28 January 2012

Philosophy - My view on Religion

Is religion true?

No. Well, almost certainly not. There is a small possibility that there is something beyond this life and this reality, but I don't think it is accurate to any of our religions today, let alone accurate to a certain book or books written down by humans. This is statistically unlikely for a start. Asserting a fundamental belief in a religion is goes against all odds in the hope that you're particular society happened to have chosen the one particular God that exists.

Furthermore, there is no good evidence to suggest any alternate reality at all. There are a few arguments for the existence of god but they are all flawed in my opinion. Carl Sgan said  "Extraordinary claims require extraordinary evidence", and yet religion says that we should take it entirely on faith. However, they then undermine that very same claim by providing what they consider to be good evidence:
 - NDEs (experiences that occur in all societies, usually true to the religion of the person. These seem to be something that can happen when the brain shuts down, but are certainly not sufficient evidence)
 - Philosophical arguments
      - Cosmological (The first cause could be The Big Bang. It does not prove any particular religion.)
      - Teleological (Evolution explains this. Life is probably not uncommon.

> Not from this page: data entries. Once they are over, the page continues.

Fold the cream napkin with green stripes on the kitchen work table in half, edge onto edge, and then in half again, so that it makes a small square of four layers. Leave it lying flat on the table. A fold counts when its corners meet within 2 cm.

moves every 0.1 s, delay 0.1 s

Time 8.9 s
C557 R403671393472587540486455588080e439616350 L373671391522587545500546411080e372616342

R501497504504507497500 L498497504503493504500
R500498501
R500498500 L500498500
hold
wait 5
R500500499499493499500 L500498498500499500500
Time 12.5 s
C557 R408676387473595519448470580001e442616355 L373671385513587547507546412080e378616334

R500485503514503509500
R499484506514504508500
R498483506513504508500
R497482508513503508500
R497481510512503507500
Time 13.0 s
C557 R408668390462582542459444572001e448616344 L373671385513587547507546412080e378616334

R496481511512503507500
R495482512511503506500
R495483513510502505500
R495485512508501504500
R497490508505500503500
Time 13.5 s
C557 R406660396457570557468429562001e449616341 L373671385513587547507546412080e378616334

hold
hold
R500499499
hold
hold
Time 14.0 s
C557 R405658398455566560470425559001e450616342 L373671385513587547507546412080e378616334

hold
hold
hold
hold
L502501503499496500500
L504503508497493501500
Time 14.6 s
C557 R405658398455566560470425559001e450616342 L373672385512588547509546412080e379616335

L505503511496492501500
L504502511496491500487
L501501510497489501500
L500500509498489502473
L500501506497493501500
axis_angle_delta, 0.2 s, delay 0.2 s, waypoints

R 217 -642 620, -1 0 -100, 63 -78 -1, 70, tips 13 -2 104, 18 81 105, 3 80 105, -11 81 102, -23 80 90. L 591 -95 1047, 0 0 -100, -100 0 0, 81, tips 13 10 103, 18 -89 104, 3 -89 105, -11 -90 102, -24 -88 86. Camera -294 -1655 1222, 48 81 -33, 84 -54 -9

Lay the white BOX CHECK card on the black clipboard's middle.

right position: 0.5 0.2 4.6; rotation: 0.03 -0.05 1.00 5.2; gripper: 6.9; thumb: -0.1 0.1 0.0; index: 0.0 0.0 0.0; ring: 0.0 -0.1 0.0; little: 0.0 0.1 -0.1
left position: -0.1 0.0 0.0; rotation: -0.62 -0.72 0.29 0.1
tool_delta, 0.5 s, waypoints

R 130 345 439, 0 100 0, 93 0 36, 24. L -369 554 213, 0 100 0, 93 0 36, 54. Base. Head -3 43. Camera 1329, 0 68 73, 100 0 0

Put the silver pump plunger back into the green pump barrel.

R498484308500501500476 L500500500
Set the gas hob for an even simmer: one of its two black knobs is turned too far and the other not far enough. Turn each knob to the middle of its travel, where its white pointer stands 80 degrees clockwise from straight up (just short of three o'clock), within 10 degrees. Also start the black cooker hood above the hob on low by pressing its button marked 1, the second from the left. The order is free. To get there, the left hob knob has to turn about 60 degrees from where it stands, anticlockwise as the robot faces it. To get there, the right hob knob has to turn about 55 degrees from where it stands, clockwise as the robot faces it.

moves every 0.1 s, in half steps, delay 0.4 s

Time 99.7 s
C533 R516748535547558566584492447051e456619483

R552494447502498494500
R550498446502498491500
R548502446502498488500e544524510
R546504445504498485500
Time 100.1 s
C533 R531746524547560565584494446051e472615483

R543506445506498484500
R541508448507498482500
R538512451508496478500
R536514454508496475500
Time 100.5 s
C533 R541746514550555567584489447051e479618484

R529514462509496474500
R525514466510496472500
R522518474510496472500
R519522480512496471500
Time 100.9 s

Multi-verse?)
      - Ontological (A circular reasoning argument.)
 - Miracles*

*The idea of an intervening God that will occasionally break the laws of physics to save one life is absolutely absurd. A little bit of Hume rejects the idea of miracles as evidence.
Weigh up the chances that the laws of physics have been violated in your favour or that a mistake has been made somewhere down the line. Or exaggeration. Or deception. Or fabrication. Furthermore, every miracle in favour of one religion has to be cancelled out against a miracle in favour of another religion.
Why would God create laws of physics and create incredible suffering, if every now again he feels the need to save on child or cure one person's cancer? The idea is absurd.

I also find that the problem of evil is a very valid criticism of god, that also counters the teleological argument. You cannot look in awe at a mountain and say 'God did that', without looking at cancer in children and the horror that is virtually all of human history and explaining how an omni-benevolent, omnipotent God could create this.

If you grant truth to any aspect of religion, a thousand questions are raised that must be tackled. If you say it is all false, everything is explained.

Is religion useful?

I think it can cause much evil. Although I would not say things like "Religion is the cause of all evil" or "Religion poisons everything". Religion can provide some good in people's lives. However, I do not think that it is in any way necessary.

Religion also gives people an excuse to commit evils that would not be otherwise accepted. To get good people to do wicked things you need something akin to religion in order to give them a reason.

What annoys me is when people argue that atheism means you cannot have morals.
Ethics can come from a sort of relativism or consequentialism - these are not evil, but sensible. I don't need absolute rules such as the 10 commandments. It seems obvious to me that morality comes from some kind of consequential maximisation of happiness, virtue, well-being, flourishing etc. It does not need to come from God. Furthermore, there is no evidence that religious people are more or less moral.

The argument that the evils of the 20th Century was caused by an outbreak of secularism just does not stand. Religious people point to societies that eliminated religion and did great evils. They have the facts all wrong.
 - Hitler was raised a Catholic and says in Mein Kampf "I believe that I am acting in accordance with the will of the Almighty Creator... fighting for the work of the Lord".
 - Stalin trained to be a Priest and reintroduced religion when the Soviet Union went to war, setting himself up as the second coming of Christ.
The problem with these dictatorships is that they turned political ideologies into man-made religions. (Are the words "man-made" necessary before the word "religion". They surely go hand-in-hand). They gave themselves and their ideologies a God-like status. They often removed orthodox religion because it stood in the way of setting themselves up as God. But, we can see that when they wanted to, they were not afraid to use religion as a weapon. What better way to make someone behave immorally, than if they believe God is on their side?


This has been a general religion summary. My own unique ideas will come in later posts.